Personal information
- Born: June 21, 1935 (age 91) Edgerton, Wisconsin, U.S.

Career information
- High school: Beloit (WI) Memorial
- College: Miami (FL)
- NFL draft: 1957: undrafted

Career history
- Miami Hurricanes (1957–1960) Assistant; Southern Miss Golden Eagles (1961–1962) Line coach; Kansas City Chiefs (1963–1977) Defensive line coach; New Orleans Saints (1978–1980) Defensive line coach; Cleveland Browns (1981–1988) Defensive line coach; Kansas City Chiefs (1989–1994) Defensive line coach; Tampa Bay Buccaneers (1995) Defensive line coach; Coast Guard Bears (1997) Defensive line coach; Asahi Challengers (1998–2000) Football ambassador; Kansas City Chiefs (2000) Assistant defensive line coach; Arizona Cardinals (2013–2017) Pass rush specialist;

Awards and highlights
- Super Bowl champion (IV); 2× AFL champion (1966, 1969);

= Tom Pratt (American football) =

American football player and coach (born 1935)

Thomas Samuel Pratt (born June 21, 1935) is an American former football coach in the National Football League (NFL) and American Football League (AFL). He played college football at the University of Miami.

==Early life==
Pratt played high school football at Beloit Memorial High School in Beloit, Wisconsin.
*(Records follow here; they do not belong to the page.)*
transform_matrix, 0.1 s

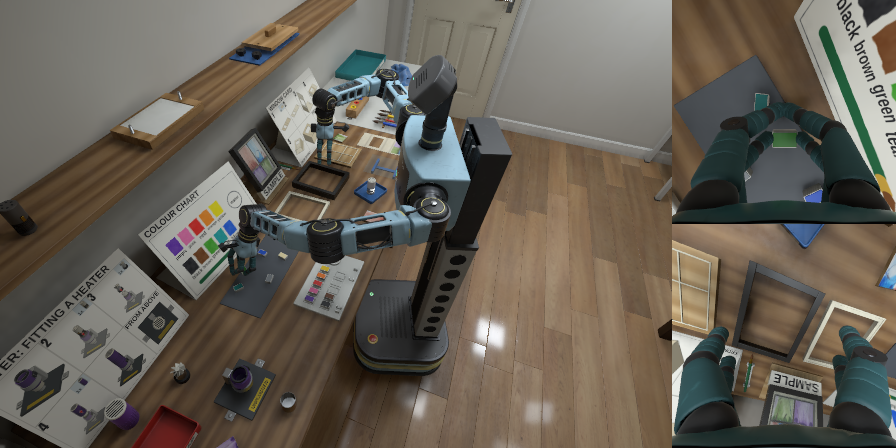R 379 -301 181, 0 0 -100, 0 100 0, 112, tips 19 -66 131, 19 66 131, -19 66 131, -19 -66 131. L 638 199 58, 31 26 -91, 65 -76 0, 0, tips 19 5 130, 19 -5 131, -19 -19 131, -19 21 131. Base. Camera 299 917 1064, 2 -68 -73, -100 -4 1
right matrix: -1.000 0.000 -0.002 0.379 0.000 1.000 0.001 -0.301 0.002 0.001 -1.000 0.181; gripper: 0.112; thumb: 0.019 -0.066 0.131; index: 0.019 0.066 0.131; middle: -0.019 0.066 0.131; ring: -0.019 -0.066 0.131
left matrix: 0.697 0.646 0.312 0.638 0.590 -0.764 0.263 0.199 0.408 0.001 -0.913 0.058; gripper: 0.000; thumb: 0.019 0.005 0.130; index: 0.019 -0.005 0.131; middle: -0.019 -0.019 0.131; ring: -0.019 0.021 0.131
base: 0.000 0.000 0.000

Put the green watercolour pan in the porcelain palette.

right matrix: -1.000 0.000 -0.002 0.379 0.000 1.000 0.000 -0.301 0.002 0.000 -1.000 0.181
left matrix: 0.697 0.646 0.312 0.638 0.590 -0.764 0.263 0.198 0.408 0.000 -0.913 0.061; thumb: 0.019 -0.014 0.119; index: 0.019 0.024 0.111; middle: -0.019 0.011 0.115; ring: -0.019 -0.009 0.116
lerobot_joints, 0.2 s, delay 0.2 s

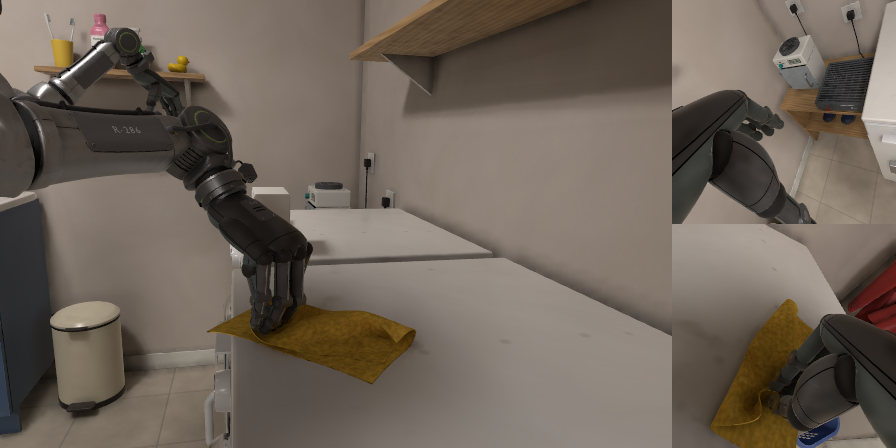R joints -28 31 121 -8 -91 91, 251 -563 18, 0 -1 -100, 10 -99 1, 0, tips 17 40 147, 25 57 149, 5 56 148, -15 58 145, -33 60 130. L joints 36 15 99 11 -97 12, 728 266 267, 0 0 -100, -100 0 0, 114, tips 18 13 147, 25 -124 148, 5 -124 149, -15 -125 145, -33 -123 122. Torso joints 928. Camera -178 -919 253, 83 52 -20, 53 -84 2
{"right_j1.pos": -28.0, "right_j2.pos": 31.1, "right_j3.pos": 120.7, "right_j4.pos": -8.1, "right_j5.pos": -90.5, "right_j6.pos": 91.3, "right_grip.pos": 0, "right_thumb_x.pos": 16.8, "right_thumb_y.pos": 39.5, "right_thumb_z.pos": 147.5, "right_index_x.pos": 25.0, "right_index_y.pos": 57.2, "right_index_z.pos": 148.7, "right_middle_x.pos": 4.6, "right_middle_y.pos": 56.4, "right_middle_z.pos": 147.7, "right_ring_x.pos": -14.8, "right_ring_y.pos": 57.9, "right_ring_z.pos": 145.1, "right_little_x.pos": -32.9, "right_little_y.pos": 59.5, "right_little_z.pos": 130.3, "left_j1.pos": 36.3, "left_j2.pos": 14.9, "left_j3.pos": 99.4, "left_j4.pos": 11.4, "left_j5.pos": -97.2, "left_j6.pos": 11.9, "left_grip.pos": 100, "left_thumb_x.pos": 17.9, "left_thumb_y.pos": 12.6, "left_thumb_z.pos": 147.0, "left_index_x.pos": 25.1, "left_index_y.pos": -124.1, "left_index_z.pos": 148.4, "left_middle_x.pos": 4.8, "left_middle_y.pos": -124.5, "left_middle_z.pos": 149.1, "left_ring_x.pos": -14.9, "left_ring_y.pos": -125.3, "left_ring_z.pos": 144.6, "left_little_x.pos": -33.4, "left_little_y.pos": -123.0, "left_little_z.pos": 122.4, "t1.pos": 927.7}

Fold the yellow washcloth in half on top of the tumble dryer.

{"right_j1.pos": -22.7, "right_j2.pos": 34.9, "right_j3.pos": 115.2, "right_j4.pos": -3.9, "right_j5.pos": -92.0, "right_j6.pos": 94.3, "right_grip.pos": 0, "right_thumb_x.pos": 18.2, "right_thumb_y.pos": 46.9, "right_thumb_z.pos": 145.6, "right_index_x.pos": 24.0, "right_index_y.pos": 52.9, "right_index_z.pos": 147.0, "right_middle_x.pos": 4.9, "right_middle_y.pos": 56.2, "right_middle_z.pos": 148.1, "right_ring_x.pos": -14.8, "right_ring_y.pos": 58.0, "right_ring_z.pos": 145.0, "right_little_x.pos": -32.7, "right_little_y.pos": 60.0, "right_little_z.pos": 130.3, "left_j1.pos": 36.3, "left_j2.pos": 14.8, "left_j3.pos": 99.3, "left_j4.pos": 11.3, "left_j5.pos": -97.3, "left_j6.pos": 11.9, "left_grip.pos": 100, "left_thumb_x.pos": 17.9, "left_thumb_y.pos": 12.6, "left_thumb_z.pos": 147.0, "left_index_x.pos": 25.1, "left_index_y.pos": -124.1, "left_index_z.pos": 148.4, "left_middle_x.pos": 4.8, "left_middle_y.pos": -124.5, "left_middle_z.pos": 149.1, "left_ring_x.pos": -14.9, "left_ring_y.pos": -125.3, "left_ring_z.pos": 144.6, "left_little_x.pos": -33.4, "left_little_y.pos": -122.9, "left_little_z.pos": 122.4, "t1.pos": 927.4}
He earned all-state honors as a guard in 1952 while the team went undefeated.

==College career==
Pratt played offensive guard and linebacker for the Miami Hurricanes from 1953 to 1956, earning All-American honors at linebacker his senior year in 1956. He graduated from Miami with a degree in education in 1957. He was inducted into the University of Miami Sports Hall of Fame in 1991.

==Coaching career==
Pratt was an assistant coach for the Miami Hurricanes at the University of Miami from 1957 to 1960. He was the head freshman coach in 1957. He was then the coach of varsity guards and linebackers for the next three years. Pratt served as line coach for the Southern Miss Golden Eagles at the University of Southern Mississippi from 1961 to 1962. Pratt was the defensive line coach for the Kansas City Chiefs from 1963 to 1977, helping the team win the AFL championship in 1966 and 1969 while also winning Super Bowl IV. He served as defensive line coach of the New Orleans Saints from 1978 to 1980. He was defensive line coach of the Cleveland Browns from 1981 to 1988. Pratt served as defensive line coach of the Kansas City Chiefs from 1989 to 1994. He was defensive line coach of the Tampa Bay Buccaneers in 1995.
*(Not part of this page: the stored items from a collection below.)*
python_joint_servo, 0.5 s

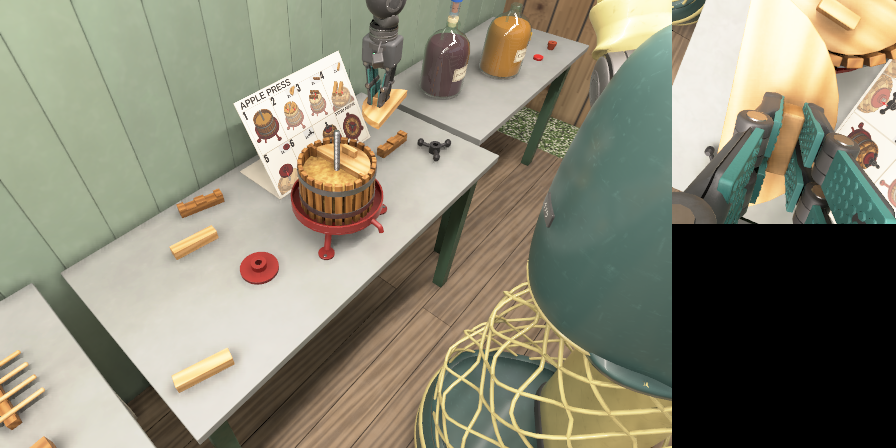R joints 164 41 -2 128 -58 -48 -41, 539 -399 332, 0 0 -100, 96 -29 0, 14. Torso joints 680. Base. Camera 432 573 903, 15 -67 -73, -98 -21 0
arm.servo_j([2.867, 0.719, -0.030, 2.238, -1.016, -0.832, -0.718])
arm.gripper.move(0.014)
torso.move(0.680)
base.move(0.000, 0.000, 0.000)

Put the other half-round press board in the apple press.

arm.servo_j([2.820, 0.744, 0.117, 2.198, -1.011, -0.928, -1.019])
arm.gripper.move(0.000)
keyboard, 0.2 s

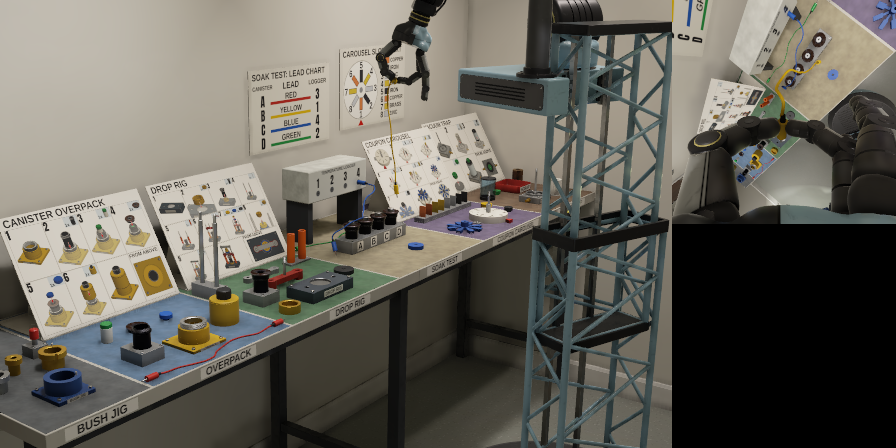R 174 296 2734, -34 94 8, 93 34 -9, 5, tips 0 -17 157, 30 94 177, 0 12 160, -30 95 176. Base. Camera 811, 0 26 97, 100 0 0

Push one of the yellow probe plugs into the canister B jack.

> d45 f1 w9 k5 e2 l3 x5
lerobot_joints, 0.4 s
Pratt served as defensive line coach of the Coast Guard Bears at the United States Coast Guard Academy in 1997. He served as a football ambassador in Osaka, Japan for the Asahi Challengers of the X-League from 1998 to 1999. He returned to help the Challengers win the Japan Super Bowl in 2000. He returned to the Chiefs as the assistant defensive line coach in 2000. Pratt became pass rush specialist for the Arizona Cardinals in 2013. He had previously spent three years as a defensive coordinator consultant with IMG Academy prior to joining the Cardinals.

==Personal life==
Pratt has also spent time as a consultant to Kyoto University.